Three hours later Maestro Zabala woke me by telephone with a less happy phrase:
“How’s that masterpiece coming along?”
I needed a few minutes to understand that he was referring to my piece for the next day’s paper. I do not remember our having closed any deal or my having said either yes or no when he asked me to write my first contribution, but that morning I felt capable of anything after the verbal Olympiad of the previous night. Zabala must have understood matters in this way, because he already had indicated some current topics and I proposed another that seemed more immediate: the curfew.
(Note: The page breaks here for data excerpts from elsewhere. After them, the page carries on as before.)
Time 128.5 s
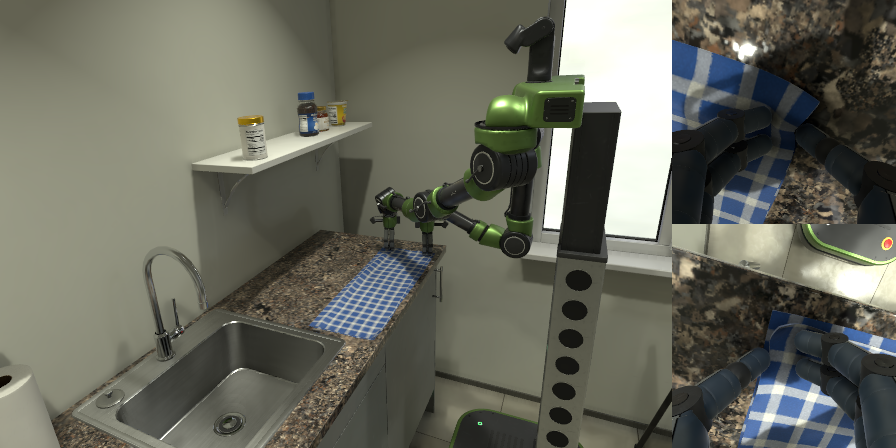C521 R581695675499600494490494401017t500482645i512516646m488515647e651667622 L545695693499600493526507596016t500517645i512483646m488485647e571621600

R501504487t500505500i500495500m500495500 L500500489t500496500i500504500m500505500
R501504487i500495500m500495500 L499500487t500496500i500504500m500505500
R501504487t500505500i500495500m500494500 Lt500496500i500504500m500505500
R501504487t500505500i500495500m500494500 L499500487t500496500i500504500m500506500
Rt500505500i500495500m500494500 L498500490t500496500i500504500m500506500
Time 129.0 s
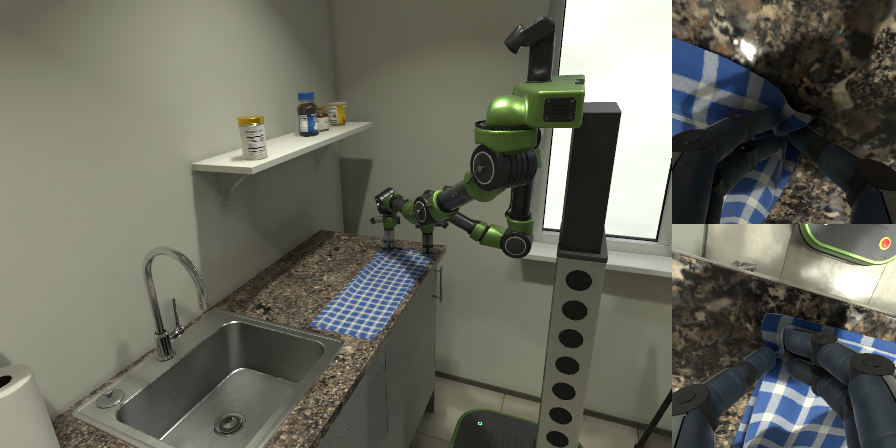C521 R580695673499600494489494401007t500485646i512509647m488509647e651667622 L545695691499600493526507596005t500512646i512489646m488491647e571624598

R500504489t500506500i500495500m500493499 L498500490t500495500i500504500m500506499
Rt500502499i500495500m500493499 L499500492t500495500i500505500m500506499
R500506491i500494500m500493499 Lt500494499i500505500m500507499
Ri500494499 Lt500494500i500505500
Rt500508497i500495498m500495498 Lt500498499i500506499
He gave me no orientation. My intention was to recount the adventure of my first night in Cartagena, which is what I did, in my own hand, because I could not manage the prehistoric typewriters in the newsroom. It took almost four hours to produce, and the maestro revised it in front of me without any expression that would reveal his thinking, until he found the least bitter way to tell me:
“It’s not bad, but publishing it is impossible.”
I was not surprised. On the contrary, I had foreseen it, and for a few minutes I was relieved of the unpleasant burden of being a journalist. But his real reasons, which I did not know, were conclusive: since April 9, in every newspaper in the country, beginning at six in the evening, a government censor installed himself at a desk in the newsroom as if he were in his own house, with the intention and the power not to authorize a single letter that might interfere with public order.